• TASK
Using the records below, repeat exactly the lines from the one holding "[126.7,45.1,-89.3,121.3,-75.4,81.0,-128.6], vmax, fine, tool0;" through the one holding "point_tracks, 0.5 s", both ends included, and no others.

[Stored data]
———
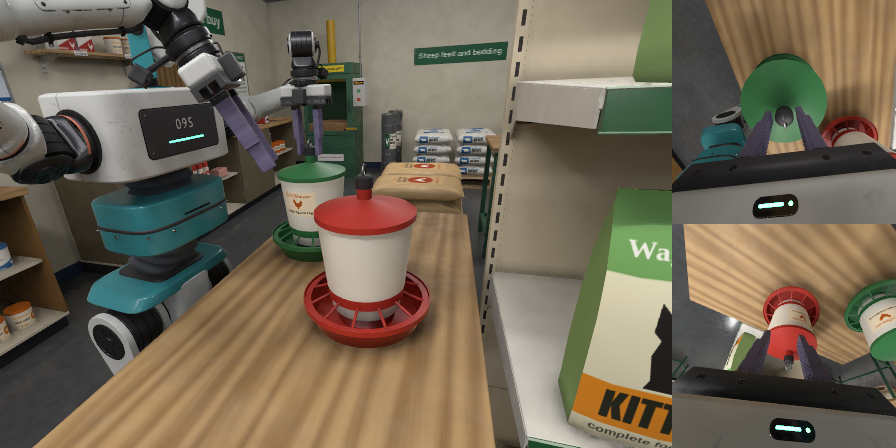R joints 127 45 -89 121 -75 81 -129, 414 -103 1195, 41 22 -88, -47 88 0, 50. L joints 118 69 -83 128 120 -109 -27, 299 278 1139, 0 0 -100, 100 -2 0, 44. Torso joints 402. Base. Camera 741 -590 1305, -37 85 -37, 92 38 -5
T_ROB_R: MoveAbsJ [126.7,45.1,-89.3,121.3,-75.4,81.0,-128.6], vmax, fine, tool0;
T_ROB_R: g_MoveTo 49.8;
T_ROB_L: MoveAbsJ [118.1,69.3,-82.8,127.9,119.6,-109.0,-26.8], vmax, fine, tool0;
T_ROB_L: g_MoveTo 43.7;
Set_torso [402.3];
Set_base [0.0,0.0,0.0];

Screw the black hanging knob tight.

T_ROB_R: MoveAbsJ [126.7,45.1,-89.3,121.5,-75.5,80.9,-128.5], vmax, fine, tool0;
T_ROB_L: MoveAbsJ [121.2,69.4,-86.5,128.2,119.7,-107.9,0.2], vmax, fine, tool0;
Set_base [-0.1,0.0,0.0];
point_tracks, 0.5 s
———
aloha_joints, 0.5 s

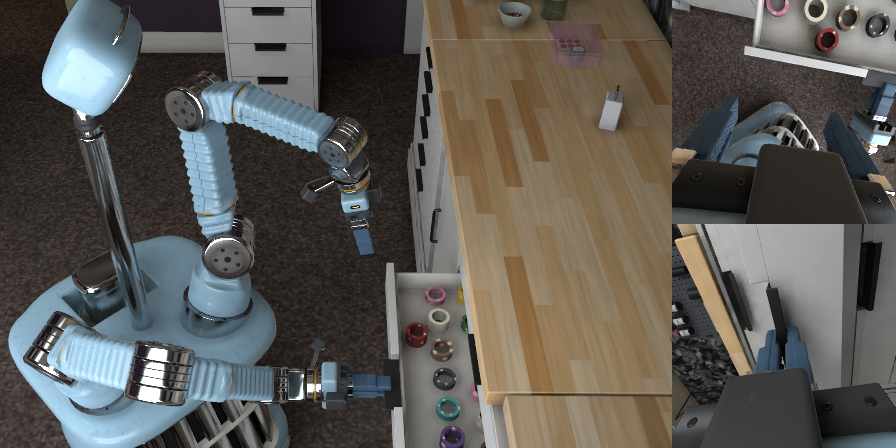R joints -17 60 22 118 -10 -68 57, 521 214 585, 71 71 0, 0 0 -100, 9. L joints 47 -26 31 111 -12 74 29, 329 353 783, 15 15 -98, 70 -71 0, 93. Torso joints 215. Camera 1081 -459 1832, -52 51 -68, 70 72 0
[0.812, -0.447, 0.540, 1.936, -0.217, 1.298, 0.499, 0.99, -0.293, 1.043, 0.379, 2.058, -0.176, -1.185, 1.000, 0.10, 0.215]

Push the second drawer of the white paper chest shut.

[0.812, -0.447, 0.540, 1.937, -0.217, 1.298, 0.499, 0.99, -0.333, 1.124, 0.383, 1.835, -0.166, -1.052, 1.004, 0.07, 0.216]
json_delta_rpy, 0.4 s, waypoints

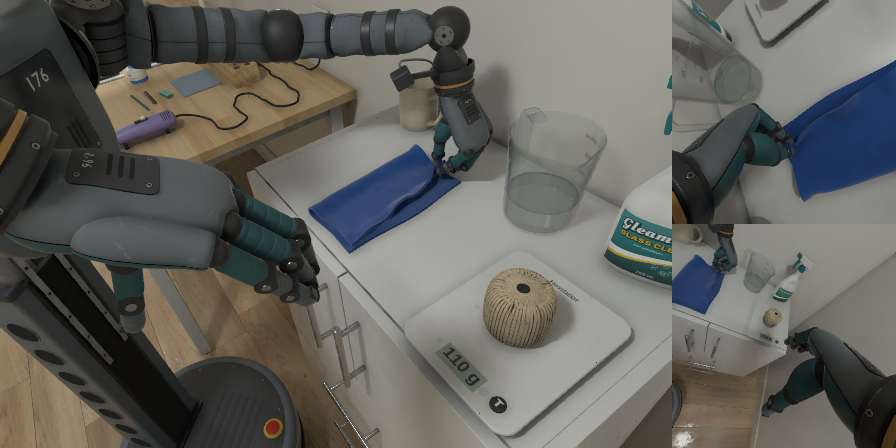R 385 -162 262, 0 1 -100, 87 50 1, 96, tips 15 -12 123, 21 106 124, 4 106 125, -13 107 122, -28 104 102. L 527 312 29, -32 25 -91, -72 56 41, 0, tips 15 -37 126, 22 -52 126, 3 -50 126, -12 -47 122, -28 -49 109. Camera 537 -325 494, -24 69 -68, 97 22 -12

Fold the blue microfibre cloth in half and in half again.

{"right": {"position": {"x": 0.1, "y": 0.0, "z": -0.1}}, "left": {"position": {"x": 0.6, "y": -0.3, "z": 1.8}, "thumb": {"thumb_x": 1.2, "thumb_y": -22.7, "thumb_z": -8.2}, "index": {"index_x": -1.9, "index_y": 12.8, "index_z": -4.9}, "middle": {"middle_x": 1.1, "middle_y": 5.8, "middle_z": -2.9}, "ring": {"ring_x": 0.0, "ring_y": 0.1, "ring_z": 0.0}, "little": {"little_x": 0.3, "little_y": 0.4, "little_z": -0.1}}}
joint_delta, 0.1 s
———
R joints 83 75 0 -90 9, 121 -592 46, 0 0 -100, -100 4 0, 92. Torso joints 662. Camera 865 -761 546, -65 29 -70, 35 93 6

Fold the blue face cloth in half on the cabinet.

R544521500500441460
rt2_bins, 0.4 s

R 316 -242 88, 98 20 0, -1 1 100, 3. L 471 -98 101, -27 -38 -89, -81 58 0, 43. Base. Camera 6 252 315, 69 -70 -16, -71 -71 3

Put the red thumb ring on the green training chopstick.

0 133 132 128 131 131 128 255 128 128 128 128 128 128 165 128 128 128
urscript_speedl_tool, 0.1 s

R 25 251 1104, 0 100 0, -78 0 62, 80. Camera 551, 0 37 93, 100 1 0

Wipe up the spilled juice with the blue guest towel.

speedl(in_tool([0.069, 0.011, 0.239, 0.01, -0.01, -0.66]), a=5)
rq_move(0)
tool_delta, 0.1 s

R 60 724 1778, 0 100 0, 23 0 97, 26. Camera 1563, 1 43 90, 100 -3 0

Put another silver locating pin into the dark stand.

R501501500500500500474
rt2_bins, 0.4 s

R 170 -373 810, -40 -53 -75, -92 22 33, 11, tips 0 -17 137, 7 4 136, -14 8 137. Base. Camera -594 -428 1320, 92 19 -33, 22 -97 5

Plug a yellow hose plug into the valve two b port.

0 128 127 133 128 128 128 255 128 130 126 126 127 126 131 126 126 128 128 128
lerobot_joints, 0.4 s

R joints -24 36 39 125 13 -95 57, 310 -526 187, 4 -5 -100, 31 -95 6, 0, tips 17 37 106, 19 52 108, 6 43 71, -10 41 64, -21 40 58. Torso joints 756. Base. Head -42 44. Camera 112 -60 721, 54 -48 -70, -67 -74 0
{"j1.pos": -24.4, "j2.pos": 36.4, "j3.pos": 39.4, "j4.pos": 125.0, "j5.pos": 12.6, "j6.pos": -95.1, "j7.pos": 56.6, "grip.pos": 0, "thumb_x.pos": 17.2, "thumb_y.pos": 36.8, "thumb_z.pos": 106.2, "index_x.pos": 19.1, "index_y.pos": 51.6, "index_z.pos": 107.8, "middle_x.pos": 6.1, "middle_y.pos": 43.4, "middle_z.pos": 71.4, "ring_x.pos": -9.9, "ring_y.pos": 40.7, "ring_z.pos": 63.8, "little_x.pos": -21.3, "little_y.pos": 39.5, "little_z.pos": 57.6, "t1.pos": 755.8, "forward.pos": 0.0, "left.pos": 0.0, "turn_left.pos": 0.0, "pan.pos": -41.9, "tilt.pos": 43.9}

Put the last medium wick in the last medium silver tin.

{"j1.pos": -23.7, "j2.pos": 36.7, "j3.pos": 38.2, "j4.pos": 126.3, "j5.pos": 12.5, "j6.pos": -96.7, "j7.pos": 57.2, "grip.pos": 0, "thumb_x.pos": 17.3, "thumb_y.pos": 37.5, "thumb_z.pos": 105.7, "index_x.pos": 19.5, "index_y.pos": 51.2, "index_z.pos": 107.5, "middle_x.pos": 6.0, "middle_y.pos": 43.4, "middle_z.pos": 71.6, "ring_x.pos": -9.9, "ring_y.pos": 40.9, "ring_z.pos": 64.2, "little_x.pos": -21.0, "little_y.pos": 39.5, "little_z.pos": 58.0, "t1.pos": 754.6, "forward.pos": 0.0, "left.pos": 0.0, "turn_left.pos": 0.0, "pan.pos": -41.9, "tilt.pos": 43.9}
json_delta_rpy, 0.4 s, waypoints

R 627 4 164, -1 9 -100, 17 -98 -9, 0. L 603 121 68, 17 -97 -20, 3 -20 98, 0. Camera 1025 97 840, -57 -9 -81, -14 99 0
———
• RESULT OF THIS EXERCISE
T_ROB_R: MoveAbsJ [126.7,45.1,-89.3,121.3,-75.4,81.0,-128.6], vmax, fine, tool0;
T_ROB_R: g_MoveTo 49.8;
T_ROB_L: MoveAbsJ [118.1,69.3,-82.8,127.9,119.6,-109.0,-26.8], vmax, fine, tool0;
T_ROB_L: g_MoveTo 43.7;
Set_torso [402.3];
Set_base [0.0,0.0,0.0];

Screw the black hanging knob tight.

T_ROB_R: MoveAbsJ [126.7,45.1,-89.3,121.5,-75.5,80.9,-128.5], vmax, fine, tool0;
T_ROB_L: MoveAbsJ [121.2,69.4,-86.5,128.2,119.7,-107.9,0.2], vmax, fine, tool0;
Set_base [-0.1,0.0,0.0];
point_tracks, 0.5 s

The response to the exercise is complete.